Jennifer and her husband Sam strolled hand-in-hand down the gently curving streets of Bath. At first, she had the odd sensation of walking through a movie set. It was classic Georgian England as seen in movies and TV shows: tall rows of dignified homes, as genteel and quiet as elderly ladies lined up in church pews, half-dozing through the sermon. And like church ladies, the congregation of houses all looked much the same: pale weathered stone faces in calm repose; all windows identical, neatly aligned, tastefully covered; a perfectly centered front door with polished brass fittings; and spiked black iron fencing emphatically separating all of them from the pavement just a few feet away.


Jennifer and Sam had wandered all afternoon along these old streets, admiring the impressive sweep of the Royal Crescent and the lovely park at Queen Square. As they strolled, Jennifer noticed an odd thing she wouldn’t have seen from a car; every house sat in a one-story-deep hole. Behind its iron fence, every house had a narrow staircase down into a hole almost a full story below street grade that led to another beautiful door. Some of the entries were like claustrophobic little patios, with colorful shade plants in pots and climbing vines stretching toward the light, but what a peculiar way to build houses, she thought.

“Honey, why did all these people put beautiful windows and a door in their basement?” she asked Sam, her authority on all things English. He laughed and squeezed her hand.

“No, my love, that’s not a basement. That’s the ground floor, at street level -- at least it was street level back when these houses were built. You’ve got to remember how long ago that was. When the original road deteriorated, the people just laid another layer over it. They built roads by hand in those days -- too hard to tear up the old road and begin fresh. They kept adding layer after layer to the road over the centuries. So the owners had to build steps to get down to their old front doors, and they had to put new front doors where first-floor windows once were.”
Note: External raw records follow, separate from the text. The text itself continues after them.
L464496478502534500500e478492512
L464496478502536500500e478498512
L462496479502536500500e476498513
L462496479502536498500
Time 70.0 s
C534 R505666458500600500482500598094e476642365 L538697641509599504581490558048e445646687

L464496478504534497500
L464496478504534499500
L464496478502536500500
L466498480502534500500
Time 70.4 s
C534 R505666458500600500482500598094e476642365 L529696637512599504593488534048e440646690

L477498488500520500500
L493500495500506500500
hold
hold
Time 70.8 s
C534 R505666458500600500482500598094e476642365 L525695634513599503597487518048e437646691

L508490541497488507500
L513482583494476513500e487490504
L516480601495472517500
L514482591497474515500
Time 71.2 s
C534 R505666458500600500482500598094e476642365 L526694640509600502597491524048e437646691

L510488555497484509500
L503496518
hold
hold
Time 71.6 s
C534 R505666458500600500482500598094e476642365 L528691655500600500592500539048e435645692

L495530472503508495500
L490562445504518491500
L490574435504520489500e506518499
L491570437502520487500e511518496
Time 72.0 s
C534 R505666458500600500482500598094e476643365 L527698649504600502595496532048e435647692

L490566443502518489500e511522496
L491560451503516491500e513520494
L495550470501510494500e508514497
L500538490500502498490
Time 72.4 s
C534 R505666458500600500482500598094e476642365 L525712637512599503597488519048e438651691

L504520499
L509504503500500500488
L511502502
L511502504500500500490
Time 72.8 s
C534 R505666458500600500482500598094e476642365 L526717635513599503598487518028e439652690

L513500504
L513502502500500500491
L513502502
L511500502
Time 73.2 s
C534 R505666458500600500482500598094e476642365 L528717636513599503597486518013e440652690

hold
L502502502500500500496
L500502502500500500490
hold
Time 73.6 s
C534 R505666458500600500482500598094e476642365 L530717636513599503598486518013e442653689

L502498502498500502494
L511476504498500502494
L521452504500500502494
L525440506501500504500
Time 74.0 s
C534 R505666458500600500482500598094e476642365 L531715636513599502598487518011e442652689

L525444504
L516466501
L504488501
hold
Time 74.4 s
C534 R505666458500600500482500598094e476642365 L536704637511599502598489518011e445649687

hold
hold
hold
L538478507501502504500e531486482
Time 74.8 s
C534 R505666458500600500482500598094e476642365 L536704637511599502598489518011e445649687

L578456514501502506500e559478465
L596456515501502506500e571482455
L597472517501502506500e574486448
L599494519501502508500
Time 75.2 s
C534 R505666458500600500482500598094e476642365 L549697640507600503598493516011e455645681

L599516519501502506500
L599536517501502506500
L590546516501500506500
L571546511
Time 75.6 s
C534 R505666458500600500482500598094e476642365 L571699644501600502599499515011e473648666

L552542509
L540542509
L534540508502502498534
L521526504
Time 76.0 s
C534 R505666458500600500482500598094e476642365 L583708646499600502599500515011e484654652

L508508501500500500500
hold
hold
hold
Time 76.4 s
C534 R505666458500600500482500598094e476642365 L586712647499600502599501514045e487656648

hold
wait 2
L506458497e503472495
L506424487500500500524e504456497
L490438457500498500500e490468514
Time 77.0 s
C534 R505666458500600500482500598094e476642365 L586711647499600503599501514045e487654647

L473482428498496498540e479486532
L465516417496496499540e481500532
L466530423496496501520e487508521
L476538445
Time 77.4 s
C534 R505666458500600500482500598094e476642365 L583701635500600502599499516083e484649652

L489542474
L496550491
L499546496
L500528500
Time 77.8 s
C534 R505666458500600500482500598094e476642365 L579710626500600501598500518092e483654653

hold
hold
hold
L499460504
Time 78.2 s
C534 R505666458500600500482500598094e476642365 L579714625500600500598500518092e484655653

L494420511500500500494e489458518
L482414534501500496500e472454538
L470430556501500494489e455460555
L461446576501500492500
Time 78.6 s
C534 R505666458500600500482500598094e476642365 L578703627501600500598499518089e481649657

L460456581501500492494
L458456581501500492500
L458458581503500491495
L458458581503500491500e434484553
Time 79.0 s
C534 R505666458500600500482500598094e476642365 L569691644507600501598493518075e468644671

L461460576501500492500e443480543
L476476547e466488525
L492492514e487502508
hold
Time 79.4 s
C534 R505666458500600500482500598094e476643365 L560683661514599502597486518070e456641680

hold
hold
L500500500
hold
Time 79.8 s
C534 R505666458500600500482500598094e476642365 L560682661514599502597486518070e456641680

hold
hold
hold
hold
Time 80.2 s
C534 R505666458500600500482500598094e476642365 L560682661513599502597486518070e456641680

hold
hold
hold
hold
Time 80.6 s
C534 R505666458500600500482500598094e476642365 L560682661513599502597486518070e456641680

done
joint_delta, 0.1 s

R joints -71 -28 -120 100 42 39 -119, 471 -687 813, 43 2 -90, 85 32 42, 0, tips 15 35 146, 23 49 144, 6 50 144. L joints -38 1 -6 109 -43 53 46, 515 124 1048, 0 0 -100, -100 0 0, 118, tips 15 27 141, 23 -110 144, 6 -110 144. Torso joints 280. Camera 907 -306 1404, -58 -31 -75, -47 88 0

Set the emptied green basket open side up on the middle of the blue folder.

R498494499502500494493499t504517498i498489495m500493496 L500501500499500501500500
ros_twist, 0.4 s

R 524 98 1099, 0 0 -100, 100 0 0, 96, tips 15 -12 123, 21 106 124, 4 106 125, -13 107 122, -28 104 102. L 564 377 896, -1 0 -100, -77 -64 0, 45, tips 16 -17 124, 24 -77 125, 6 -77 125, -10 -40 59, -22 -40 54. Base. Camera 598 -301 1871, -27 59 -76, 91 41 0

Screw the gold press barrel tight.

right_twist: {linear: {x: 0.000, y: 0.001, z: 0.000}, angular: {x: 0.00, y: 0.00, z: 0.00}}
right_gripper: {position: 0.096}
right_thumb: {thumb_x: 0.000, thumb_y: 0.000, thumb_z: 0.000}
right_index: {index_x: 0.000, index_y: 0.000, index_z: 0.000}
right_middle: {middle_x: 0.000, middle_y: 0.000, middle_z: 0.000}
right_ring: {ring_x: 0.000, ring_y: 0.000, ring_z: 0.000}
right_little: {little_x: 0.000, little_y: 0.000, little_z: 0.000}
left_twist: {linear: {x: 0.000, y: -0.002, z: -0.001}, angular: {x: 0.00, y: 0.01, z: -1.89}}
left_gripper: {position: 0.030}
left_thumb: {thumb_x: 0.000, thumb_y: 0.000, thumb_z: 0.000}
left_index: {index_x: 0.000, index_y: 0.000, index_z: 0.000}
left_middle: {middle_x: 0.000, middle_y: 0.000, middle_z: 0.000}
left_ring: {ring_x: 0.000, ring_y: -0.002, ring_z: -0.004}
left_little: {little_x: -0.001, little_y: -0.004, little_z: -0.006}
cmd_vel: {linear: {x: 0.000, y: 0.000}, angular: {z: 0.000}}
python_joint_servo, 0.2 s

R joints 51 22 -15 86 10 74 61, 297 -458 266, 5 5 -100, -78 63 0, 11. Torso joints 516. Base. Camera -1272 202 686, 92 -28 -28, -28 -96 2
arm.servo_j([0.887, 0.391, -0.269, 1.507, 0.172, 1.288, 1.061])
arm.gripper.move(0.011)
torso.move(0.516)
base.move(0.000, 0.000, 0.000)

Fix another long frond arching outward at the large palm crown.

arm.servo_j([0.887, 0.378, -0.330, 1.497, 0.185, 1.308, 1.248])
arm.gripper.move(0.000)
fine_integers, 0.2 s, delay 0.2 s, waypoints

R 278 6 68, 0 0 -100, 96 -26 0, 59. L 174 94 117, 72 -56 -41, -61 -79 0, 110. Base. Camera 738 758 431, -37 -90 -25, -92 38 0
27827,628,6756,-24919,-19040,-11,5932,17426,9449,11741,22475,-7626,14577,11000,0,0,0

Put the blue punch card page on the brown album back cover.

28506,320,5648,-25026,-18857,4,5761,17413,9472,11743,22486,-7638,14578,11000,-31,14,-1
Jennifer leaned on the iron fence and craned her neck, trying to see down in the hole. Would the wall facing the door have layers, like an archeological dig? Could the residents see rock and cobblestone, brick and macadam, like the different-patterned stripes of a Fair Isle sweater?

She imagined these genteel houses over the centuries, watching the street rising just a meter or two away, an eight-foot slow-motion landslide engulfing them to their knees.

“Oh, dear,” murmured one of them as the cobblestones rose above her threshold. “I don’t like this a-tall.”

“Mustn’t grumble, dear,” another chided gently as brick paving reached doorknob-high. “We can’t stop progress.”

“I say,” whispered the first. “I can’t see out my ground-floor windows any longer. There’s no air, there’s no light.”

“It’s the smell of this awful new stuff that bothers me,” sniffed another. “I believe they refer to it as asphalt.”

“Mustn’t fuss,” another sighed. “I’ve a lovely pot of tea and chocolate hobnobs in the withdrawing room. Stiff upper lip, girls.”

Jennifer felt so foreign, so American.